Why doesn't the niche optimization work for this enum?

Playground link

Code:

#![allow(dead_code)]

enum Item<T> {
    Allocated(T),
    Free { next: *mut T },
}

struct Important {
    data: u64,
    foo: i32,
    bar: u64,
    other: f64,
    stuff: std::num::NonZeroU64,
    other_stuff: u8,
}

fn main() {
    println!("{}", std::mem::size_of::<Important>());
    println!("{}", std::mem::size_of::<Item<Important>>());
}

I would naively expect the following code to print out the same number twice, but it appears wrapping my struct in an enum makes it 8 bytes larger (40 vs 48).

Shouldn't rust be taking advantage of the fact that I'm storing a NonZero inside Important, so that it can store the enumeration discriminant there?

Edit: interestingly making next NonNull doesn't help either! Why?

raw pointer can have any value, so it doesn't matter what is in Allocated, the raw pointer field always needs a separate tag.


enum Item {
    Nothing,
    Free { next: *mut () },
}

fn main() {
    println!("{}", std::mem::size_of::<Item>());
}

prints 16 (2x usize)

In this case however, it could be laid out like so:

union {
    [u64, u64, f64, NonZeroU64, i32, i8], // Allocated
    [usize, ...] // Free
}

and the NonZeroU64 could be set to 0 in the Free variant. However, this doesn't fall under guaranteed niche optimization (which is exactly what @kornel described), so there are no guarantees that this optimization will be done, (and in fact it isn't done).

1 Like

That doesn't explain it though. Allocated is much larger than Free, so Free should be able to overlap with almost any part of Important, except wherever we stick the discriminant.

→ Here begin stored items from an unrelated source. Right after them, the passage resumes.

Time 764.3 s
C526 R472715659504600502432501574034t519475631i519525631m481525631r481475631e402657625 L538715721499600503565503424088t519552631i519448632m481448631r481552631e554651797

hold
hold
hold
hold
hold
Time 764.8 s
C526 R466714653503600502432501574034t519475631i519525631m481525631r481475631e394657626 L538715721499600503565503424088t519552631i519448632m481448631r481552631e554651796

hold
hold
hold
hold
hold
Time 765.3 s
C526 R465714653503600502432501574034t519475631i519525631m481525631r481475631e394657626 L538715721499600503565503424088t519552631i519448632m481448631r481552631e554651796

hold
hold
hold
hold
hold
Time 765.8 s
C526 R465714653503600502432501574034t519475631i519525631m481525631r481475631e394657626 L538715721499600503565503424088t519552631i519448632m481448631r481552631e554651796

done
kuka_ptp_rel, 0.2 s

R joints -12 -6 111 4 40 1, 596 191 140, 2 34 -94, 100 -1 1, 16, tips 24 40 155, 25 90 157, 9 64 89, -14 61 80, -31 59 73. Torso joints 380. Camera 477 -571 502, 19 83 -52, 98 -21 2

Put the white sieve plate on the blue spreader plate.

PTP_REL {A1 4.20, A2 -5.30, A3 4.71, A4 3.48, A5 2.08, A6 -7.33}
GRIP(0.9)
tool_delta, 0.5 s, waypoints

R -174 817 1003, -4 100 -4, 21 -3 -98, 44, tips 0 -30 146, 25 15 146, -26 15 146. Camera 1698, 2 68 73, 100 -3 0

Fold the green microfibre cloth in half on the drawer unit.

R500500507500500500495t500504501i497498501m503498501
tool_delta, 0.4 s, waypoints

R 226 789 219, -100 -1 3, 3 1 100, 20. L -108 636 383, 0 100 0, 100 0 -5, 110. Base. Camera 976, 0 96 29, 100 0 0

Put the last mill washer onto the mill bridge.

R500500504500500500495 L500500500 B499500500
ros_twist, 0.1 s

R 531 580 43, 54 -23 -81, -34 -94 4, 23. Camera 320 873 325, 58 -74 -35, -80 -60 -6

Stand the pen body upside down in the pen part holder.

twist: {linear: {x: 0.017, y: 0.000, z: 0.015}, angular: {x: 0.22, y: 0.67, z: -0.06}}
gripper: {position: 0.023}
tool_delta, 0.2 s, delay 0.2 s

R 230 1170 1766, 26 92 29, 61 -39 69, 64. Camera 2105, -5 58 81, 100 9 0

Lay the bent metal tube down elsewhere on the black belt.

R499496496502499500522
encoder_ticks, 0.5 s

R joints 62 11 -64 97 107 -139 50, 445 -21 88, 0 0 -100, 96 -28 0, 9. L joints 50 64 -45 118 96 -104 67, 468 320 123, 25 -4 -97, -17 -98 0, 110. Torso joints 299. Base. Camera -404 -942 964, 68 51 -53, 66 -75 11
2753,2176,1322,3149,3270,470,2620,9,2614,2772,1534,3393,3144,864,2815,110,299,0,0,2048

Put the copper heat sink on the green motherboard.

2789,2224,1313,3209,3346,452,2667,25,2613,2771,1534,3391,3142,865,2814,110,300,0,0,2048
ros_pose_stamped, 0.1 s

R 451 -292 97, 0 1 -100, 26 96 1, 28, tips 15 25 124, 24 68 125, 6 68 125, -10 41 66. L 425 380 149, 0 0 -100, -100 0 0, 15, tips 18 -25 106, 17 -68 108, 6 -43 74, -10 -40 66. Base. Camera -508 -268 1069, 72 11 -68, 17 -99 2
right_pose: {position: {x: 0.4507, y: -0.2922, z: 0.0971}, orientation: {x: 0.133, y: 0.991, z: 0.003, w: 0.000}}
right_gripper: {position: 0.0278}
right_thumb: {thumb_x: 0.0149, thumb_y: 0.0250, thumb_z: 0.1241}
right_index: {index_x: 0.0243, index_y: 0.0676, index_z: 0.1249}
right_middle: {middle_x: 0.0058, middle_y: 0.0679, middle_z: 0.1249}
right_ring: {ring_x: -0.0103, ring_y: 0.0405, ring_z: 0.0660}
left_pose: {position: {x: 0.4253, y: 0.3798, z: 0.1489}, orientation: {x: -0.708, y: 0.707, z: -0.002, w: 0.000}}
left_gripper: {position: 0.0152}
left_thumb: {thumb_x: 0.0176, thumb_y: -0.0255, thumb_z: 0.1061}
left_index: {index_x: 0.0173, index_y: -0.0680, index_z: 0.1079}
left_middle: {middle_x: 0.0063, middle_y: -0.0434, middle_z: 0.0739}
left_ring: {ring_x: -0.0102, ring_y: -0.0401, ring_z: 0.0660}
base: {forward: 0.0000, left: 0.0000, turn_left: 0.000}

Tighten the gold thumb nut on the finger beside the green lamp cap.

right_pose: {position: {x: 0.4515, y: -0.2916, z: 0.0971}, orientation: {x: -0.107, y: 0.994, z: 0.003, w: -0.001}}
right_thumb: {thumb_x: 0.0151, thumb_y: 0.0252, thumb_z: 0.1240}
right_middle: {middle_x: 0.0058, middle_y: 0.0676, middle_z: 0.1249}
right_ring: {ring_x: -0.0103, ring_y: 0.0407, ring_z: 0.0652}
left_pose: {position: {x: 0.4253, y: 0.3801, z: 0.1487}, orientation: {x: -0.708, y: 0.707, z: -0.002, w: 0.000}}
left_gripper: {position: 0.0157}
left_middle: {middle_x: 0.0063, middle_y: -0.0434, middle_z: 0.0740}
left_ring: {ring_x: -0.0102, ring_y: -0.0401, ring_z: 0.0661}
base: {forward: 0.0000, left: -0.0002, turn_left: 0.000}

For example, next could be made to overlap with data, and then the discriminant could be stored inside stuff. All within 40 bytes.

@RustyYato I guess I was assuming that if the optimization isn't done it's because either for some reason it isn't allowed, or isn't implemented yet, and if the latter I was hoping that there is some way for me to know at a glance when I'm going to get it or not? You said it's not the "guaranteed" kind. Is their documentation somewhere of when it is guaranteed? Googled "rust guaranteed niche optimization" and didn't immediately find anything except some specific tickets about situations where it doesn't work yet.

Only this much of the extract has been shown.